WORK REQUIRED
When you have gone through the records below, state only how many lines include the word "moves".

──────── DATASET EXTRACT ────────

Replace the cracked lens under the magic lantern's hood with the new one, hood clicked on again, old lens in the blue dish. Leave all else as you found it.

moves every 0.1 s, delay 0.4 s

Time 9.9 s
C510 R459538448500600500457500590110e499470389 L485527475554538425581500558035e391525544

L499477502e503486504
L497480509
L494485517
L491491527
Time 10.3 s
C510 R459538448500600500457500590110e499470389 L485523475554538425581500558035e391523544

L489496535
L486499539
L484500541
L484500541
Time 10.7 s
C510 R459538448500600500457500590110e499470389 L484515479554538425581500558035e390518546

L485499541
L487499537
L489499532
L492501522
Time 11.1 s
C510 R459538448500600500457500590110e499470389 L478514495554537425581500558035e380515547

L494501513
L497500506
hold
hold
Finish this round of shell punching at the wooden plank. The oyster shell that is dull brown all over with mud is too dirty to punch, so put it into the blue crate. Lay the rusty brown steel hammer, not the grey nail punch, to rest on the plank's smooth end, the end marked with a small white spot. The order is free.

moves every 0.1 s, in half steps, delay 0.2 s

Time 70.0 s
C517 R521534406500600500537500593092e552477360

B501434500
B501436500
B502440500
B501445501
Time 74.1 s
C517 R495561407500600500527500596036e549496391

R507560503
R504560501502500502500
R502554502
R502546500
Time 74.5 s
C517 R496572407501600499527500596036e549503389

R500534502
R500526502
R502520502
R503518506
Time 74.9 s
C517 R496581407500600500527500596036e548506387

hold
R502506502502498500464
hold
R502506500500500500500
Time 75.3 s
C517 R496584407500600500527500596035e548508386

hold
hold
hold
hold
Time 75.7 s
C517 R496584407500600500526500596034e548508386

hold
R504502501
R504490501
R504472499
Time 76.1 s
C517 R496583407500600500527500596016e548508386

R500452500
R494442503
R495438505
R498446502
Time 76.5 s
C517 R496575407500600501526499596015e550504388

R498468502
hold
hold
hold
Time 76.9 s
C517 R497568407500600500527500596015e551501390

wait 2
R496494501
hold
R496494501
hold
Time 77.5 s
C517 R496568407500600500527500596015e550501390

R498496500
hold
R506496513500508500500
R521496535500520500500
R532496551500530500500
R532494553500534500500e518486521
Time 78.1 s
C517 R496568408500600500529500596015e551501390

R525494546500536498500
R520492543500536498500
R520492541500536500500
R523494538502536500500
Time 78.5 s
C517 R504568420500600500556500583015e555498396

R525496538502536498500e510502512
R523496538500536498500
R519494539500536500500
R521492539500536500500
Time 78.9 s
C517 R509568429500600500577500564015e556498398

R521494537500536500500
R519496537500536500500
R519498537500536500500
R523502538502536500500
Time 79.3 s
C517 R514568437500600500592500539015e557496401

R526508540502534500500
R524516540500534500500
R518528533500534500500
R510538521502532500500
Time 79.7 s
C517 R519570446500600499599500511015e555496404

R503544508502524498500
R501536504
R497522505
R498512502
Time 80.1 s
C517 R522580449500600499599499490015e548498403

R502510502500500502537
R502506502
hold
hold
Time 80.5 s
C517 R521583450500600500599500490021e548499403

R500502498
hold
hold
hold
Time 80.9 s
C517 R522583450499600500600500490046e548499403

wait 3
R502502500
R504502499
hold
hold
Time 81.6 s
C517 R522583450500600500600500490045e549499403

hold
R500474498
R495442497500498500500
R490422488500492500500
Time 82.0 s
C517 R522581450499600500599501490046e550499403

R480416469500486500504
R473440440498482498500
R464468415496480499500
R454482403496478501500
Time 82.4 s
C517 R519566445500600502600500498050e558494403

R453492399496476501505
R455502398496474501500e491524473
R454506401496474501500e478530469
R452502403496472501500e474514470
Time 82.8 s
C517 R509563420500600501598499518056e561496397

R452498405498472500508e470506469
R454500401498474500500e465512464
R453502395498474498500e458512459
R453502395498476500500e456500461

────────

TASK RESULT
2